The Spirit Cabinet was released in 1999 and immediately received high praise from the literary press. There was a bit of a back-lash from the magician’s camp because there is a feeling that he “gave away” the secrets to magical illusions. However, the few secrets that he may have offered are mixed with the secrets of fictional proportion and flights of the imagination — Magic is still safe.

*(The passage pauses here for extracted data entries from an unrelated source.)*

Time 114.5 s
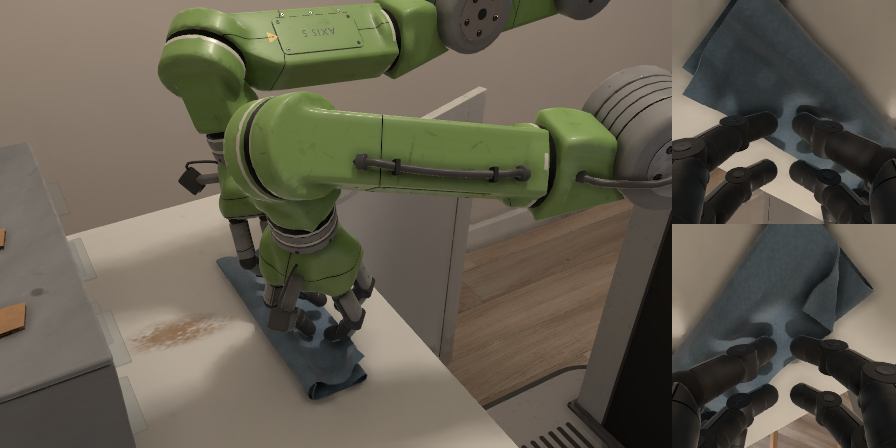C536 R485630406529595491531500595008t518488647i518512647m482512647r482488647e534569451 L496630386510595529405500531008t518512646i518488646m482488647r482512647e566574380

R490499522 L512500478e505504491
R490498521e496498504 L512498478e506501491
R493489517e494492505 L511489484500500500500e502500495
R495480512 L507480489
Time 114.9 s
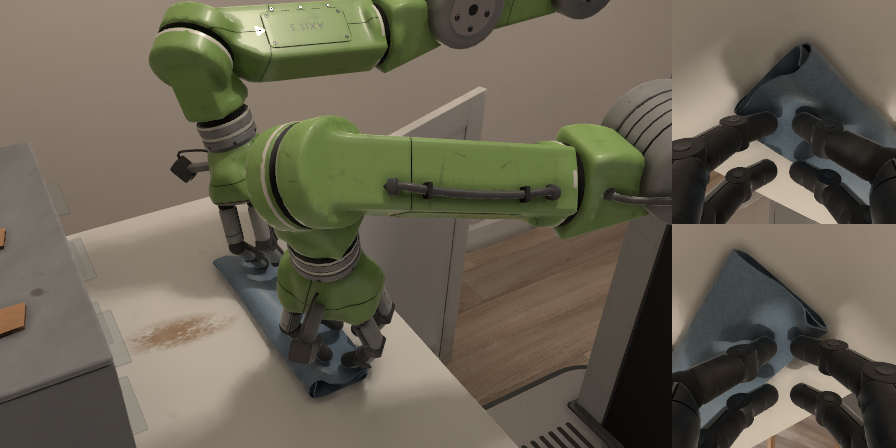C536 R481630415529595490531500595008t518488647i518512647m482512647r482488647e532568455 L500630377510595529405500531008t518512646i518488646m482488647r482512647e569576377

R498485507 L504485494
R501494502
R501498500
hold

The word ’sport’ had special meaning to Paul Quarrington; he wrote about sports in both his fictional and non-fiction works. He was never a competitive athlete himself, he was a great sportsman. He tried his hand at hockey – stealing pond time under the shadows at midnight, skating on lonely downtown rinks surrounded by friends and would-be teachers. Weight-lifting was at which he did well, as well and long distance running. He completed several marathon races and for years ran daily in and around his neighbourhood and while on the road. While he did not aspire to become a professional athlete, he knows what it takes to be one.

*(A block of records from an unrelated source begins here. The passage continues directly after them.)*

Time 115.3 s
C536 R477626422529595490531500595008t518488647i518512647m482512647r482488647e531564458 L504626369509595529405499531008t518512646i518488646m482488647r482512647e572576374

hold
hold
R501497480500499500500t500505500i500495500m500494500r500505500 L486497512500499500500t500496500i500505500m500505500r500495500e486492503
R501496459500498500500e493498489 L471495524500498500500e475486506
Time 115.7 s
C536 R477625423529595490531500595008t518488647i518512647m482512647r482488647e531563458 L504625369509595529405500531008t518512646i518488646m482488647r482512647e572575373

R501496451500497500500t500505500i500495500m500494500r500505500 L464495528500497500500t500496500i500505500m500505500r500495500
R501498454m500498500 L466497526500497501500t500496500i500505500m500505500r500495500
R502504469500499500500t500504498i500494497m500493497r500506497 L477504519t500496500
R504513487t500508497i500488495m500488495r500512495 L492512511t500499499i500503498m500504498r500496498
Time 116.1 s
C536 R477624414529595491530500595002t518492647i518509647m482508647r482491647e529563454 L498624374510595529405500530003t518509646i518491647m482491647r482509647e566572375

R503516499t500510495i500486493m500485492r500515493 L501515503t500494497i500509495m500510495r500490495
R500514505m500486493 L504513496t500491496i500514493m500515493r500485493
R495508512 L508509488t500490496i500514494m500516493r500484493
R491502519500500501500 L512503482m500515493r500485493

Of his fictional work, Home Game is about baseball; King Leary and Logan In Overtime are about hockey; and Life Of Hope is based on fishing. His non-fiction works are also centered primarily on sports and sportsmanship. Hometown Heroes is a set of tales of his personal accounts with the real-life hockey players who represented their country by playing for Canada’s National Hockey Team. Fishing With My Old Guy proclaims Quarrington’s love of fishing. And he returned to hockey again with Original Six where he edited six stories by well known writers based on the special hockey era that preceded the 1967 NHL expansion.


Painting

Dabbling in the graphic arts over the years, Quarrington created several wonderful paintings that grace the walls of lucky people all over the country.

Volunteer Activities

Quarrington regularly supported benefits for a whole host of non-profit organization, and was actively involved with several groups and issues, some ofwhich include the following:

  • Board Member of Fringe Theatre Toronto
  • Film Curator for BookShorts’ Moving Stories Film Festival
  • Frequent guest of Harbourfront International Reading Series in Toronto
  • Chair of The Writers’ Union of Canada
  • Board Member of PEN Canada

Personal

Paul Lewis Quarrington was born July 22, 1953, in Toronto, Ontario, Canada. He was the second son of Bruce Joseph (a psychologist and a pioneer programmer of computers) and Mary Ormiston (nee Lewis) also a psychologist. He claimed that much of what he is today is attributed to his parents both being psychologists. He spent his teen years in the suburb of Don Mills, and attended the University of Toronto from 1970 to 1972. Paul is survived by his two children; Carson Lara and Flannery.